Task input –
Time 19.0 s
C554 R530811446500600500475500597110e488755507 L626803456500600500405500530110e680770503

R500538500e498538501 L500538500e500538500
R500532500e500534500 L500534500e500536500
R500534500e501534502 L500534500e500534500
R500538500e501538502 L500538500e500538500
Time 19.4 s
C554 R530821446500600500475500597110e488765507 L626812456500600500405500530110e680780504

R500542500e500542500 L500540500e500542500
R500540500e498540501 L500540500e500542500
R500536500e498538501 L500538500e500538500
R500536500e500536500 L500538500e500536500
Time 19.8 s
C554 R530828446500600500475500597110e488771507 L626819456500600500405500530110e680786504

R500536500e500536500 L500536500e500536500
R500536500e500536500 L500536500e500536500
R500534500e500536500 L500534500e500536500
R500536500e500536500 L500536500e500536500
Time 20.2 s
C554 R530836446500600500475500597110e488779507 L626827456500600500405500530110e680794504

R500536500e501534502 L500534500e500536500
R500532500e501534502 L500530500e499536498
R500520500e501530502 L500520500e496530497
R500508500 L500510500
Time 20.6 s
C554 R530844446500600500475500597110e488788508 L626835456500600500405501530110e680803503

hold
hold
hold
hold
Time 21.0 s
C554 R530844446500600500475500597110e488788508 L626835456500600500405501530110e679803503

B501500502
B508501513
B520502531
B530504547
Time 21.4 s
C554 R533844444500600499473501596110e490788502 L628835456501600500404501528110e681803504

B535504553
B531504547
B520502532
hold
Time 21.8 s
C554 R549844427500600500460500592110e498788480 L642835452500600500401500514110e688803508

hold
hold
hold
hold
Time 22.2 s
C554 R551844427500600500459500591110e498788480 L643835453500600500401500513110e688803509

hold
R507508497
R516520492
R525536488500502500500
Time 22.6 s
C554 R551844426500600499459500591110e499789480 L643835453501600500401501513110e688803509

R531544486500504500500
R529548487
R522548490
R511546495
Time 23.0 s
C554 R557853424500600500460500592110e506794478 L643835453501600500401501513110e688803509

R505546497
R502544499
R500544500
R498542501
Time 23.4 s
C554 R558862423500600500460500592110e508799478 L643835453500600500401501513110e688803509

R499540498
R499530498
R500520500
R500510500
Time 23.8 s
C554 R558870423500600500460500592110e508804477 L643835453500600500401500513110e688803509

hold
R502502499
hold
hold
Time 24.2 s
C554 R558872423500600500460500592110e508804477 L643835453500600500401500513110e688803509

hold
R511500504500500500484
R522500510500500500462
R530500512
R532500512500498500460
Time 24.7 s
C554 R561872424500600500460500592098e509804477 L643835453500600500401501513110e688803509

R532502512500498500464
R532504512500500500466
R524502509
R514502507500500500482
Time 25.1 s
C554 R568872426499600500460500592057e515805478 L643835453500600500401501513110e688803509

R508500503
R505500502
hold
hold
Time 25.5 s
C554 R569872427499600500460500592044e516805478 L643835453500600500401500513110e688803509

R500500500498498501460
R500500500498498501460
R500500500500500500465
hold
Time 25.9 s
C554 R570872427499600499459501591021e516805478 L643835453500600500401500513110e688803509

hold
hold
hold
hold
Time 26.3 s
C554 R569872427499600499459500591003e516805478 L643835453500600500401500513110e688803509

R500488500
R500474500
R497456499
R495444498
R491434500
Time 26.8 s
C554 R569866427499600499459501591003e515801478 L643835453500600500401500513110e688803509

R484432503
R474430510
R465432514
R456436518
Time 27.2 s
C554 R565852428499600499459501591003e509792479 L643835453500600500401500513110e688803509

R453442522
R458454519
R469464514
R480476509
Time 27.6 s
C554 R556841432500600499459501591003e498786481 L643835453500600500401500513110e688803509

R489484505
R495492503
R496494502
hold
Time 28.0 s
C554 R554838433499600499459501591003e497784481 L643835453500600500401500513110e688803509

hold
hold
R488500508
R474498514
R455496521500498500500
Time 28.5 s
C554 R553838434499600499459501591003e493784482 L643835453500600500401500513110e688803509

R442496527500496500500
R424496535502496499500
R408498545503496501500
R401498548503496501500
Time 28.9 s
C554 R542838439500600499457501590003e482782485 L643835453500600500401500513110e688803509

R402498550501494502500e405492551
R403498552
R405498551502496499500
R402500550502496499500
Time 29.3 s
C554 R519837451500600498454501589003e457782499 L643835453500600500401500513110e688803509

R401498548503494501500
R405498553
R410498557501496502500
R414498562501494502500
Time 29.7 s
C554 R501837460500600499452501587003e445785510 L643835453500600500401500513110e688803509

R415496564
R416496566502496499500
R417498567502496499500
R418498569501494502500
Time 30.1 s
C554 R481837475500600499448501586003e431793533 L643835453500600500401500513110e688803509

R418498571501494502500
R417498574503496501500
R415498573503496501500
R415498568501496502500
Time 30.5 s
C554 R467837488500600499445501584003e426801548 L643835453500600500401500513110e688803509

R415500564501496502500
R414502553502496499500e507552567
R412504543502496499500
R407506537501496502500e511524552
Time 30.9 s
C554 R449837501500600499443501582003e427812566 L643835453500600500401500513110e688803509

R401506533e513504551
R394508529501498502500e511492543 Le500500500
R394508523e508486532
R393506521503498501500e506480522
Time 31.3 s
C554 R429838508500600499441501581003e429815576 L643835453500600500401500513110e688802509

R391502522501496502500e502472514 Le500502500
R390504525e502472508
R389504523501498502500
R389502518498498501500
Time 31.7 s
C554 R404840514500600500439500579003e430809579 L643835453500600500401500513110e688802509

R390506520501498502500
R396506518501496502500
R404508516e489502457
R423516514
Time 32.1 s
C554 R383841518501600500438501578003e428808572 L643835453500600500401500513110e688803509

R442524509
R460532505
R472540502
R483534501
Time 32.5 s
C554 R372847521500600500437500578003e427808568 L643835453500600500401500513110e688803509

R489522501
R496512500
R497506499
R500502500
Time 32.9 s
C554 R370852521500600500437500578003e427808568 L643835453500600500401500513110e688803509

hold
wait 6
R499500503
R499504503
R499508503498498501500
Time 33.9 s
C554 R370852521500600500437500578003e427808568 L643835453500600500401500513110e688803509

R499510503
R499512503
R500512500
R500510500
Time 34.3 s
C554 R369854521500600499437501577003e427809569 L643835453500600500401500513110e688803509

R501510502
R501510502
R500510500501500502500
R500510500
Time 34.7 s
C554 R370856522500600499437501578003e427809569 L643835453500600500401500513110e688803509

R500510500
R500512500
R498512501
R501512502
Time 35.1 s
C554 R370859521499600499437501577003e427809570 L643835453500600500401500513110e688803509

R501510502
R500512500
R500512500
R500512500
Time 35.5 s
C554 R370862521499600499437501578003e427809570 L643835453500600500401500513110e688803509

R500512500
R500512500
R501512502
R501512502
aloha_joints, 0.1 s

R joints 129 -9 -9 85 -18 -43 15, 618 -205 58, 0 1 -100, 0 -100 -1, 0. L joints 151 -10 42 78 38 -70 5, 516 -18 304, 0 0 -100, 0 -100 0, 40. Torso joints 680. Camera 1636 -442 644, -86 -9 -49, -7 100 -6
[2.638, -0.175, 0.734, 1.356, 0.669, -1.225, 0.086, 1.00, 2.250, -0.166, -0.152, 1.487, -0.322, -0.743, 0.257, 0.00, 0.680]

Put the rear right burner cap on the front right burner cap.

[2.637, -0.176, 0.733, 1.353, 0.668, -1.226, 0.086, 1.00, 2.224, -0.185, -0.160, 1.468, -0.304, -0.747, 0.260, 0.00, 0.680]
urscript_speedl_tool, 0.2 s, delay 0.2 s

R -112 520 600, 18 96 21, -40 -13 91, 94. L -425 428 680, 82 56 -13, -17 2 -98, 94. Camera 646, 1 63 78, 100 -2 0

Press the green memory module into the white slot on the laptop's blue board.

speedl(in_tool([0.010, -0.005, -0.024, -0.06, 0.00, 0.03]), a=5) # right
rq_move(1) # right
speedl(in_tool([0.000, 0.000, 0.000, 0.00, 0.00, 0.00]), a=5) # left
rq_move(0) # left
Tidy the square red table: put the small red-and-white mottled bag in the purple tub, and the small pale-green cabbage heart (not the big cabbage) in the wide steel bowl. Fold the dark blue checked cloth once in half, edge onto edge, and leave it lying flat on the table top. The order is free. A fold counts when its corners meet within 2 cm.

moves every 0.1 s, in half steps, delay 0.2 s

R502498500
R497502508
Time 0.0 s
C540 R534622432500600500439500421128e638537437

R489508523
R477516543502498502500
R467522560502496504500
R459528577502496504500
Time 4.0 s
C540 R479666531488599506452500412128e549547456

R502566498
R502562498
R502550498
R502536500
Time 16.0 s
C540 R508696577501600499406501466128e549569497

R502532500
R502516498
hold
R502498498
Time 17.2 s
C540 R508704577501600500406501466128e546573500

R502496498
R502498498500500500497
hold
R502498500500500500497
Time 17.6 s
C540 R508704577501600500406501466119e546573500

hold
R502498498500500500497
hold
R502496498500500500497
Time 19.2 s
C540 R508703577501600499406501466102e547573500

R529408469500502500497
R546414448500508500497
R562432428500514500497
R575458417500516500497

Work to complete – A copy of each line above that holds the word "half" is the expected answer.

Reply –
Tidy the square red table: put the small red-and-white mottled bag in the purple tub, and the small pale-green cabbage heart (not the big cabbage) in the wide steel bowl. Fold the dark blue checked cloth once in half, edge onto edge, and leave it lying flat on the table top. The order is free. A fold counts when its corners meet within 2 cm.
moves every 0.1 s, in half steps, delay 0.2 s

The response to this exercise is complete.